Most of the time a cold is just a cold.
But sometimes a cold or other common viral infection can have long-lasting and serious consequences. Specifically, there is a connection between acute viral infection and the development of chronic obstructive pulmonary disease (COPD).
Researchers have suspected this connection for some time. And in research published in late 2013 in The Journal of Clinical Investigation, a team at Washington University showed that viruses have the ability to reprogram self-regenerating cell populations called stem cells in such a way that their behavior leads to susceptibility to COPD.
“That set of stem cells can renew itself for many years to come,” says Michael Holtzman, MD, pulmonologist at Washington University School of Medicine and member of the research team. “This leads to a situation where there are ongoing drivers for COPD. It’s a relatively simple concept, but it took a long time to figure out.”
The researchers first studied a mouse model and then verified their findings in human lungs obtained during a lung transplantation for COPD.
The cells being reprogrammed are called airway epithelial cells. They produce increased levels of a small protein called cytokine interleukin-33 (IL-33), starting a process that eventually leads to inflammation and production of airway mucus, which characterizes COPD and related respiratory diseases.
Reprogramming airway cells
Holtzman and colleagues have now developed a technology that allows them to isolate reprogrammed airway epithelial cells. And they’ve made progress in figuring out exactly how those cells, when they produce IL-33, stimulate the immune system to cause inflammation and start the disease process.

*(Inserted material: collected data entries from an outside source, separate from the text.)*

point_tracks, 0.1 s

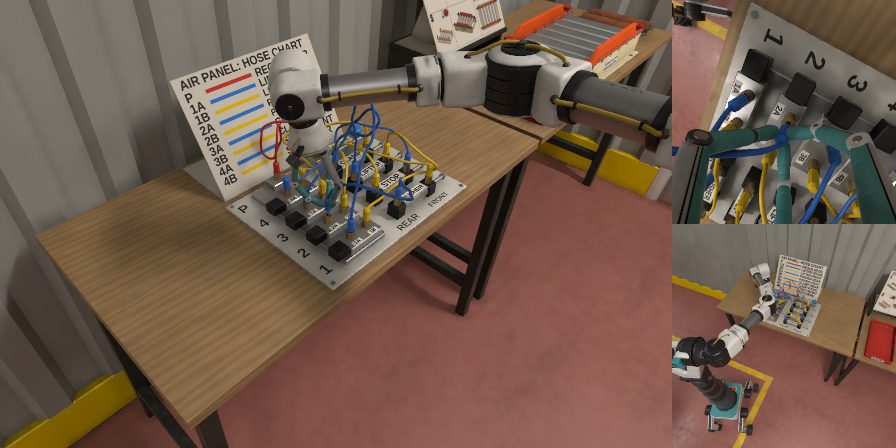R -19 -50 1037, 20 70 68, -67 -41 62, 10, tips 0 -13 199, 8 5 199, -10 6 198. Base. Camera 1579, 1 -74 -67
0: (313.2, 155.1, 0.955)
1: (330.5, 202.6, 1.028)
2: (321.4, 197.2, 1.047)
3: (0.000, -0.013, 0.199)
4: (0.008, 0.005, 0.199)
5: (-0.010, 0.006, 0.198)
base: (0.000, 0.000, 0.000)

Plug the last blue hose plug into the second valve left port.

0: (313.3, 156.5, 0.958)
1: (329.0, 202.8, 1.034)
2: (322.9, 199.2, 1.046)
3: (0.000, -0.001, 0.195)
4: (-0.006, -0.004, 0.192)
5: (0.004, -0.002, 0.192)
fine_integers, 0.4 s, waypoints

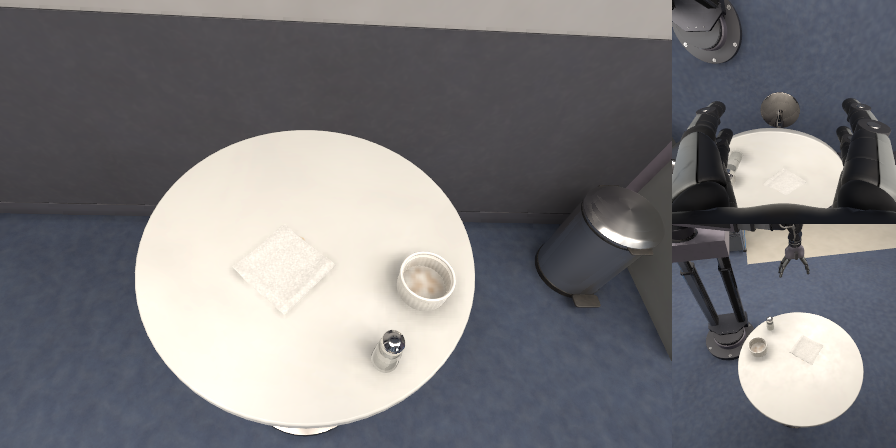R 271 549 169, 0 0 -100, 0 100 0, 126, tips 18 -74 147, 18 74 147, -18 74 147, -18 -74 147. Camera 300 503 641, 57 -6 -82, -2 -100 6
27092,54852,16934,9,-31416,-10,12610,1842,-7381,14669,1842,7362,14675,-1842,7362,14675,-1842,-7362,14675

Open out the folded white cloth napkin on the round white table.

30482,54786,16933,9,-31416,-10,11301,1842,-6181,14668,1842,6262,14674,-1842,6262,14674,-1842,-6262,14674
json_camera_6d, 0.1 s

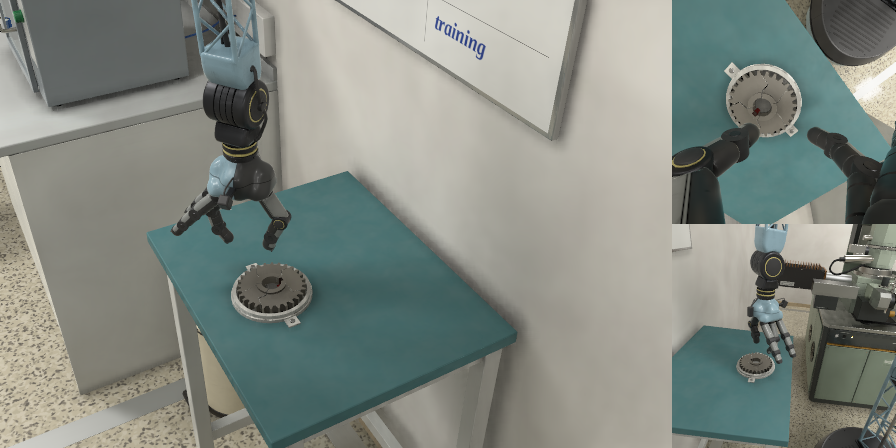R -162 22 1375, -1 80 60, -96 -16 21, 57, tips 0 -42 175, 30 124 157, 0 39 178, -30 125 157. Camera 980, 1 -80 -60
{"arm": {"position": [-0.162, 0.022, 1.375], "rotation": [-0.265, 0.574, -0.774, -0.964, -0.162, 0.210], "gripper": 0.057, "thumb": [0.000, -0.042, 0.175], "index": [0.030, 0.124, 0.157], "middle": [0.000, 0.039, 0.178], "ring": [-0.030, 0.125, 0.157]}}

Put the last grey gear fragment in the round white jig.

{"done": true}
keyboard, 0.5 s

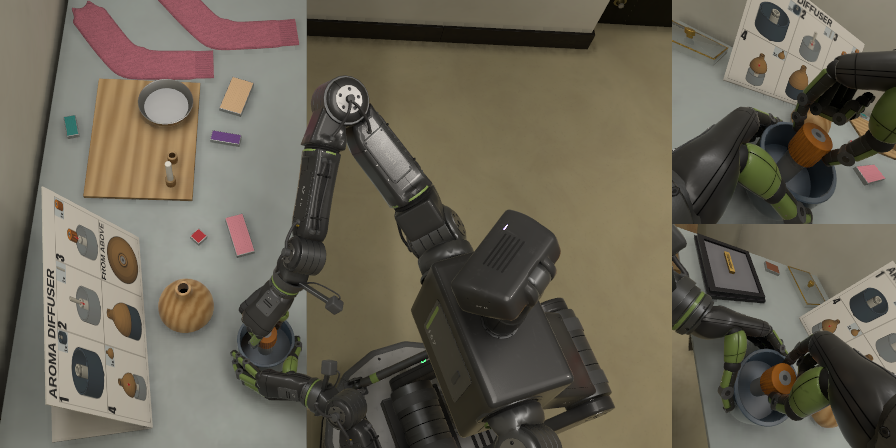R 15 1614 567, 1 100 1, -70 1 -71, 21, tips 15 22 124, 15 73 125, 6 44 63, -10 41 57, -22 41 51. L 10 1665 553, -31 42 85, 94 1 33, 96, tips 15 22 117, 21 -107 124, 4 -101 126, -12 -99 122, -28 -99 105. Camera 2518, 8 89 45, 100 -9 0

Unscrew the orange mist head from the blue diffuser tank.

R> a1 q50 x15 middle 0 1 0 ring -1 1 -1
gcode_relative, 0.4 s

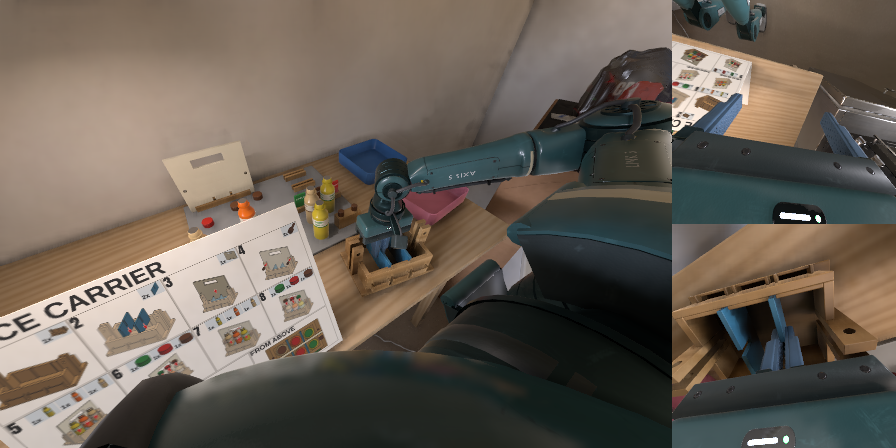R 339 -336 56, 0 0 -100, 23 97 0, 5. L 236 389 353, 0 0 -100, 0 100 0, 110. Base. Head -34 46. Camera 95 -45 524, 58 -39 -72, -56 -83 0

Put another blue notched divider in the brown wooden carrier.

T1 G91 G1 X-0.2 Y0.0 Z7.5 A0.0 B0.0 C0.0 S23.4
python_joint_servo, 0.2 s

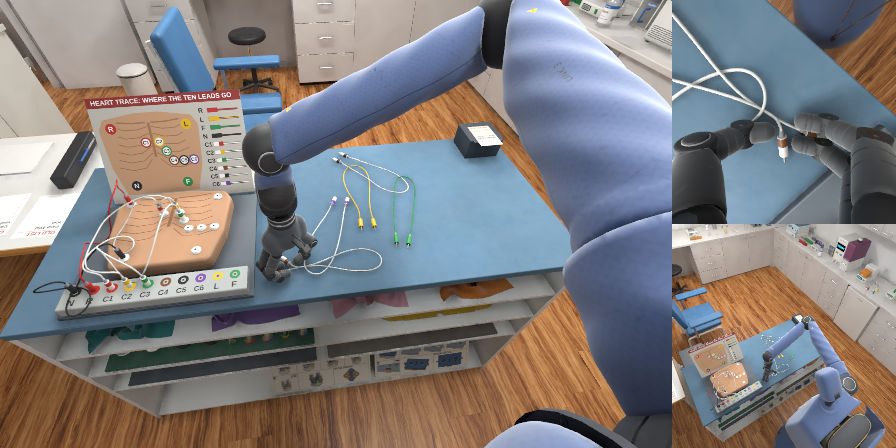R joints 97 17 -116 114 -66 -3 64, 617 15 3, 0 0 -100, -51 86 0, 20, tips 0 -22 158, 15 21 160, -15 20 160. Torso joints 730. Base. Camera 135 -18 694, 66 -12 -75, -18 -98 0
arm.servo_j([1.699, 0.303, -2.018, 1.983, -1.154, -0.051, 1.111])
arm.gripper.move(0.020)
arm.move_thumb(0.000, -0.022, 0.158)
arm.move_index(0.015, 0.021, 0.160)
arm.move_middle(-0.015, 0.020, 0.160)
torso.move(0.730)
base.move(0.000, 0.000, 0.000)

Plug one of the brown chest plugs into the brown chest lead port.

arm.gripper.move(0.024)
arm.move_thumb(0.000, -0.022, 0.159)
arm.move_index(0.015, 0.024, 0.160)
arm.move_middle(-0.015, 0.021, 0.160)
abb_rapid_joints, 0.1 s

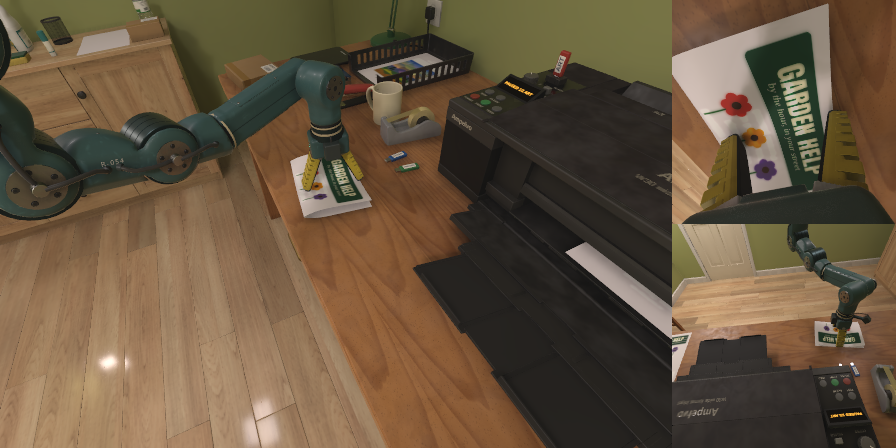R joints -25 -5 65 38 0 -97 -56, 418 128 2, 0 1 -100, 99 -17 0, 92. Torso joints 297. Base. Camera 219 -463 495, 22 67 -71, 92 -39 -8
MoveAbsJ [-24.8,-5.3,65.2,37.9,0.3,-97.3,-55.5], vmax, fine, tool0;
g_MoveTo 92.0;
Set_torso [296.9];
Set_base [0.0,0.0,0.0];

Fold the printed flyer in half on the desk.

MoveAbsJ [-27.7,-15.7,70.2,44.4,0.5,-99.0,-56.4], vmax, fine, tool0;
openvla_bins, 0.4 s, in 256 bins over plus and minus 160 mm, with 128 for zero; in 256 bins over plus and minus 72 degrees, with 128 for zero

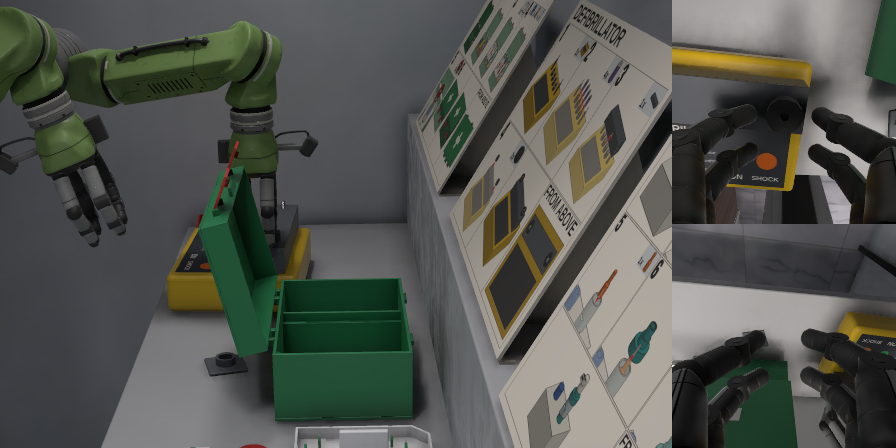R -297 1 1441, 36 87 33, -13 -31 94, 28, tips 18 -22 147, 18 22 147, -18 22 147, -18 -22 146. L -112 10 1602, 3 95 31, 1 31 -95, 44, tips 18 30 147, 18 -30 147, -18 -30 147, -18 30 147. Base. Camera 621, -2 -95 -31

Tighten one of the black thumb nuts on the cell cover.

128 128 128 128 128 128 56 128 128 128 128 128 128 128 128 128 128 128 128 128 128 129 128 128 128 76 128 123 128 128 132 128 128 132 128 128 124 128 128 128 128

“This process centers around airway progenitor epithelial cells, or APECs, as well as inflammatory cells, particularly macrophages,” Holtzman says. Macrophages are white blood cells that engulf and digest cellular debris and infectious agents. “We’ve isolated these cell populations in animal models, and we’re in the process of characterizing the same cell populations in humans.”
He says the team has also recently identified a special class of type 2 macrophages that appear to be driving the disease process. He adds that the work has uncovered potential biomarkers and drug targets within specific tissue and immune cells.
Because researchers are starting to understand the connection between viral infection and chronic lung disease, there are important clinical implications.
“Knowing that even transient infections are a mechanism for long-term disease and how that happens allows us to think about discovering new types of drugs,” Holtzman says. “What we often do now is treat symptoms of disease. These new insights will allow us to develop therapeutics that specifically correct and prevent the disease.”
This idea extends beyond lung disease. Holtzman points out that viral infections have also been theorized to cause many other types of chronic inflammatory disease, but the connection to stem cells and inflammatory cells still needs to be determined. Once this kind of disease pathway can be defined, it can guide the approach to other inflammatory diseases as well.